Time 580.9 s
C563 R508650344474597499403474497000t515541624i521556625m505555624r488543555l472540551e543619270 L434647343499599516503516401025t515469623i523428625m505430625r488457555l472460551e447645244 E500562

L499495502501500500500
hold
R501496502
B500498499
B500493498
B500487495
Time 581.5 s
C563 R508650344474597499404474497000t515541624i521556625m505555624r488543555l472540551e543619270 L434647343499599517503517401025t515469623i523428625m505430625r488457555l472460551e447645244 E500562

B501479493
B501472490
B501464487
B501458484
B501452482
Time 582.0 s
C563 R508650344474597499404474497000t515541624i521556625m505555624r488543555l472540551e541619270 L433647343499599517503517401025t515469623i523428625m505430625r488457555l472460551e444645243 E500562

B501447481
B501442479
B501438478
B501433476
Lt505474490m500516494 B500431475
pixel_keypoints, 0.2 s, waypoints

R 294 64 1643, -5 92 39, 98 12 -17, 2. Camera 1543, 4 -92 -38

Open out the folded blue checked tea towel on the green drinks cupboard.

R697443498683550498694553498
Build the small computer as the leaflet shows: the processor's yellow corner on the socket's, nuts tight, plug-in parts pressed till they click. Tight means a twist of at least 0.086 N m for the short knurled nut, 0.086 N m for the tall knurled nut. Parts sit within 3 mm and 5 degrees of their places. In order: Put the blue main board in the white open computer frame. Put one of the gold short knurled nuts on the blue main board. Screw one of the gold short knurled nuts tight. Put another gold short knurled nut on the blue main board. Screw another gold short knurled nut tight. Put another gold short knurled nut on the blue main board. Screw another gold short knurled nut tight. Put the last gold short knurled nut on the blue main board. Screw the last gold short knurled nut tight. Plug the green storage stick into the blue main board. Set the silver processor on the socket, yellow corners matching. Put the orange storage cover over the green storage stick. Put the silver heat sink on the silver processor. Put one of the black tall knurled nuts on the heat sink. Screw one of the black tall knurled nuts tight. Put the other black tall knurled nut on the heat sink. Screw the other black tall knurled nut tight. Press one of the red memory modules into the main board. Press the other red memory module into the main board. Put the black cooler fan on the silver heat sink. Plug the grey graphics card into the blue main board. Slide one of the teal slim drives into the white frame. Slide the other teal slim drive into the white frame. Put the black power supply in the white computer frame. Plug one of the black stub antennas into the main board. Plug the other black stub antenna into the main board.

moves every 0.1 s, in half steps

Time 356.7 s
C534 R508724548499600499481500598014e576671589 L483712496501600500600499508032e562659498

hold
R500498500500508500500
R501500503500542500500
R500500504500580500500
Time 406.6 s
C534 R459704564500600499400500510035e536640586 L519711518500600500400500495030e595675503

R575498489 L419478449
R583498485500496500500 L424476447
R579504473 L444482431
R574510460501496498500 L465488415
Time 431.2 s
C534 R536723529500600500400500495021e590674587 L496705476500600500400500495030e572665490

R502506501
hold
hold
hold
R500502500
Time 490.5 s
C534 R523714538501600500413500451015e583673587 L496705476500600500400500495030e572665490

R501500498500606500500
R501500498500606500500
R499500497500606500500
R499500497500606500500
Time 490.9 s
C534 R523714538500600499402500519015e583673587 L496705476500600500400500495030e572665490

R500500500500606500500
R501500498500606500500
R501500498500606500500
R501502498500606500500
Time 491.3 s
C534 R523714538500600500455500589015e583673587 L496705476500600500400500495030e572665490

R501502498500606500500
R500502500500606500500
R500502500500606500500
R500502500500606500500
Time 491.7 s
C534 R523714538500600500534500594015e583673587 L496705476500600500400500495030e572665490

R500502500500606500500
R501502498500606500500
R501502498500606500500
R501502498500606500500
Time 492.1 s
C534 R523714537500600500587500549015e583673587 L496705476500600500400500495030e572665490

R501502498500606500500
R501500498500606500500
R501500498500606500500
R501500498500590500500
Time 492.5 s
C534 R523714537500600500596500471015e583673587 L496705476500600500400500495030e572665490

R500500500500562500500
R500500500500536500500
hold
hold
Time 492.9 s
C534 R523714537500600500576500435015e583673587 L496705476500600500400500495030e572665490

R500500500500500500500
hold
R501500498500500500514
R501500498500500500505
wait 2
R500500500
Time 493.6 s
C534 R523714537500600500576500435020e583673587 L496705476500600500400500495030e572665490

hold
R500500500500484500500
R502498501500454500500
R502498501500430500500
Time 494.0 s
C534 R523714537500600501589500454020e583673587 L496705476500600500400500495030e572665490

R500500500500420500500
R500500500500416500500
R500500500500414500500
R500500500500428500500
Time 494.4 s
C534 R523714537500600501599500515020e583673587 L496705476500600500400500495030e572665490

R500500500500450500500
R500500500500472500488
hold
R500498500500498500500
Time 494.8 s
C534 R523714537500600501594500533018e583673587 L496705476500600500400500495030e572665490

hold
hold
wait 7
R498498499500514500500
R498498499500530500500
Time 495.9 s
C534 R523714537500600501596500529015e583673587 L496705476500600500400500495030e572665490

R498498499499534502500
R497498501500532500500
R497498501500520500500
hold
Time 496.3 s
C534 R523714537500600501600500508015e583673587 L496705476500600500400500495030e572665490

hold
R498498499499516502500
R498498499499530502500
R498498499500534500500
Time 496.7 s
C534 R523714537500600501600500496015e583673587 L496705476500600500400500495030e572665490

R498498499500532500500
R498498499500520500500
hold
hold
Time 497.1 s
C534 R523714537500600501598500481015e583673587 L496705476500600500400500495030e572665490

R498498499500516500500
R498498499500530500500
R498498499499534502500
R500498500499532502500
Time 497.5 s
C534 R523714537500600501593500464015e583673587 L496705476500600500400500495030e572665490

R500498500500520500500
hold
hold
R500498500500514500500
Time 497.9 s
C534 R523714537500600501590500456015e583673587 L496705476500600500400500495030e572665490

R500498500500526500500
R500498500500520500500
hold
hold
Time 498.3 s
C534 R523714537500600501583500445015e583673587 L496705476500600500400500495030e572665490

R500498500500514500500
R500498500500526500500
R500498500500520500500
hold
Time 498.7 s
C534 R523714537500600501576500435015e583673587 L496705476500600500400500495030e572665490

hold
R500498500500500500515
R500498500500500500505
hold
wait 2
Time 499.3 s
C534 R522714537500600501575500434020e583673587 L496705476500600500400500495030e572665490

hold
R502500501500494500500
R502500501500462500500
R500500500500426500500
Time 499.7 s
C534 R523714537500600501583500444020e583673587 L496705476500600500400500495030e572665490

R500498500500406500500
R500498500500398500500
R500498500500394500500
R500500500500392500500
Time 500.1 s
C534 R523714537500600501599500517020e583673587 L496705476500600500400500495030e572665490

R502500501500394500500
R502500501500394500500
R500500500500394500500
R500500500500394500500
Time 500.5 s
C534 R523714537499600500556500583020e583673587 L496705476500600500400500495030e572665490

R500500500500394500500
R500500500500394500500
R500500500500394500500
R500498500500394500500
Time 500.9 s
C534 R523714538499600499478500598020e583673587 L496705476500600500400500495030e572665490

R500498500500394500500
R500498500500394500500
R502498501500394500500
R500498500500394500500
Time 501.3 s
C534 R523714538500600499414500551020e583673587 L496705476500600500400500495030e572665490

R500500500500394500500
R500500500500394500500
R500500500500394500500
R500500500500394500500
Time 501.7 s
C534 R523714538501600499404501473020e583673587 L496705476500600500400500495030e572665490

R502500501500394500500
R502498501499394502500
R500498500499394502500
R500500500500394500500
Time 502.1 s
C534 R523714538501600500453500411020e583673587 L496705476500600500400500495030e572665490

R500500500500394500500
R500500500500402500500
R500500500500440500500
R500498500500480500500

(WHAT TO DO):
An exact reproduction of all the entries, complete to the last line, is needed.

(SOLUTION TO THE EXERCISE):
Time 580.9 s
C563 R508650344474597499403474497000t515541624i521556625m505555624r488543555l472540551e543619270 L434647343499599516503516401025t515469623i523428625m505430625r488457555l472460551e447645244 E500562

L499495502501500500500
hold
R501496502
B500498499
B500493498
B500487495
Time 581.5 s
C563 R508650344474597499404474497000t515541624i521556625m505555624r488543555l472540551e543619270 L434647343499599517503517401025t515469623i523428625m505430625r488457555l472460551e447645244 E500562

B501479493
B501472490
B501464487
B501458484
B501452482
Time 582.0 s
C563 R508650344474597499404474497000t515541624i521556625m505555624r488543555l472540551e541619270 L433647343499599517503517401025t515469623i523428625m505430625r488457555l472460551e444645243 E500562

B501447481
B501442479
B501438478
B501433476
Lt505474490m500516494 B500431475
pixel_keypoints, 0.2 s, waypoints

R 294 64 1643, -5 92 39, 98 12 -17, 2. Camera 1543, 4 -92 -38

Open out the folded blue checked tea towel on the green drinks cupboard.

R697443498683550498694553498
Build the small computer as the leaflet shows: the processor's yellow corner on the socket's, nuts tight, plug-in parts pressed till they click. Tight means a twist of at least 0.086 N m for the short knurled nut, 0.086 N m for the tall knurled nut. Parts sit within 3 mm and 5 degrees of their places. In order: Put the blue main board in the white open computer frame. Put one of the gold short knurled nuts on the blue main board. Screw one of the gold short knurled nuts tight. Put another gold short knurled nut on the blue main board. Screw another gold short knurled nut tight. Put another gold short knurled nut on the blue main board. Screw another gold short knurled nut tight. Put the last gold short knurled nut on the blue main board. Screw the last gold short knurled nut tight. Plug the green storage stick into the blue main board. Set the silver processor on the socket, yellow corners matching. Put the orange storage cover over the green storage stick. Put the silver heat sink on the silver processor. Put one of the black tall knurled nuts on the heat sink. Screw one of the black tall knurled nuts tight. Put the other black tall knurled nut on the heat sink. Screw the other black tall knurled nut tight. Press one of the red memory modules into the main board. Press the other red memory module into the main board. Put the black cooler fan on the silver heat sink. Plug the grey graphics card into the blue main board. Slide one of the teal slim drives into the white frame. Slide the other teal slim drive into the white frame. Put the black power supply in the white computer frame. Plug one of the black stub antennas into the main board. Plug the other black stub antenna into the main board.

moves every 0.1 s, in half steps

Time 356.7 s
C534 R508724548499600499481500598014e576671589 L483712496501600500600499508032e562659498

hold
R500498500500508500500
R501500503500542500500
R500500504500580500500
Time 406.6 s
C534 R459704564500600499400500510035e536640586 L519711518500600500400500495030e595675503

R575498489 L419478449
R583498485500496500500 L424476447
R579504473 L444482431
R574510460501496498500 L465488415
Time 431.2 s
C534 R536723529500600500400500495021e590674587 L496705476500600500400500495030e572665490

R502506501
hold
hold
hold
R500502500
Time 490.5 s
C534 R523714538501600500413500451015e583673587 L496705476500600500400500495030e572665490

R501500498500606500500
R501500498500606500500
R499500497500606500500
R499500497500606500500
Time 490.9 s
C534 R523714538500600499402500519015e583673587 L496705476500600500400500495030e572665490

R500500500500606500500
R501500498500606500500
R501500498500606500500
R501502498500606500500
Time 491.3 s
C534 R523714538500600500455500589015e583673587 L496705476500600500400500495030e572665490

R501502498500606500500
R500502500500606500500
R500502500500606500500
R500502500500606500500
Time 491.7 s
C534 R523714538500600500534500594015e583673587 L496705476500600500400500495030e572665490

R500502500500606500500
R501502498500606500500
R501502498500606500500
R501502498500606500500
Time 492.1 s
C534 R523714537500600500587500549015e583673587 L496705476500600500400500495030e572665490

R501502498500606500500
R501500498500606500500
R501500498500606500500
R501500498500590500500
Time 492.5 s
C534 R523714537500600500596500471015e583673587 L496705476500600500400500495030e572665490

R500500500500562500500
R500500500500536500500
hold
hold
Time 492.9 s
C534 R523714537500600500576500435015e583673587 L496705476500600500400500495030e572665490

R500500500500500500500
hold
R501500498500500500514
R501500498500500500505
wait 2
R500500500
Time 493.6 s
C534 R523714537500600500576500435020e583673587 L496705476500600500400500495030e572665490

hold
R500500500500484500500
R502498501500454500500
R502498501500430500500
Time 494.0 s
C534 R523714537500600501589500454020e583673587 L496705476500600500400500495030e572665490

R500500500500420500500
R500500500500416500500
R500500500500414500500
R500500500500428500500
Time 494.4 s
C534 R523714537500600501599500515020e583673587 L496705476500600500400500495030e572665490

R500500500500450500500
R500500500500472500488
hold
R500498500500498500500
Time 494.8 s
C534 R523714537500600501594500533018e583673587 L496705476500600500400500495030e572665490

hold
hold
wait 7
R498498499500514500500
R498498499500530500500
Time 495.9 s
C534 R523714537500600501596500529015e583673587 L496705476500600500400500495030e572665490

R498498499499534502500
R497498501500532500500
R497498501500520500500
hold
Time 496.3 s
C534 R523714537500600501600500508015e583673587 L496705476500600500400500495030e572665490

hold
R498498499499516502500
R498498499499530502500
R498498499500534500500
Time 496.7 s
C534 R523714537500600501600500496015e583673587 L496705476500600500400500495030e572665490

R498498499500532500500
R498498499500520500500
hold
hold
Time 497.1 s
C534 R523714537500600501598500481015e583673587 L496705476500600500400500495030e572665490

R498498499500516500500
R498498499500530500500
R498498499499534502500
R500498500499532502500
Time 497.5 s
C534 R523714537500600501593500464015e583673587 L496705476500600500400500495030e572665490

R500498500500520500500
hold
hold
R500498500500514500500
Time 497.9 s
C534 R523714537500600501590500456015e583673587 L496705476500600500400500495030e572665490

R500498500500526500500
R500498500500520500500
hold
hold
Time 498.3 s
C534 R523714537500600501583500445015e583673587 L496705476500600500400500495030e572665490

R500498500500514500500
R500498500500526500500
R500498500500520500500
hold
Time 498.7 s
C534 R523714537500600501576500435015e583673587 L496705476500600500400500495030e572665490

hold
R500498500500500500515
R500498500500500500505
hold
wait 2
Time 499.3 s
C534 R522714537500600501575500434020e583673587 L496705476500600500400500495030e572665490

hold
R502500501500494500500
R502500501500462500500
R500500500500426500500
Time 499.7 s
C534 R523714537500600501583500444020e583673587 L496705476500600500400500495030e572665490

R500498500500406500500
R500498500500398500500
R500498500500394500500
R500500500500392500500
Time 500.1 s
C534 R523714537500600501599500517020e583673587 L496705476500600500400500495030e572665490

R502500501500394500500
R502500501500394500500
R500500500500394500500
R500500500500394500500
Time 500.5 s
C534 R523714537499600500556500583020e583673587 L496705476500600500400500495030e572665490

R500500500500394500500
R500500500500394500500
R500500500500394500500
R500498500500394500500
Time 500.9 s
C534 R523714538499600499478500598020e583673587 L496705476500600500400500495030e572665490

R500498500500394500500
R500498500500394500500
R502498501500394500500
R500498500500394500500
Time 501.3 s
C534 R523714538500600499414500551020e583673587 L496705476500600500400500495030e572665490

R500500500500394500500
R500500500500394500500
R500500500500394500500
R500500500500394500500
Time 501.7 s
C534 R523714538501600499404501473020e583673587 L496705476500600500400500495030e572665490

R502500501500394500500
R502498501499394502500
R500498500499394502500
R500500500500394500500
Time 502.1 s
C534 R523714538501600500453500411020e583673587 L496705476500600500400500495030e572665490

R500500500500394500500
R500500500500402500500
R500500500500440500500
R500498500500480500500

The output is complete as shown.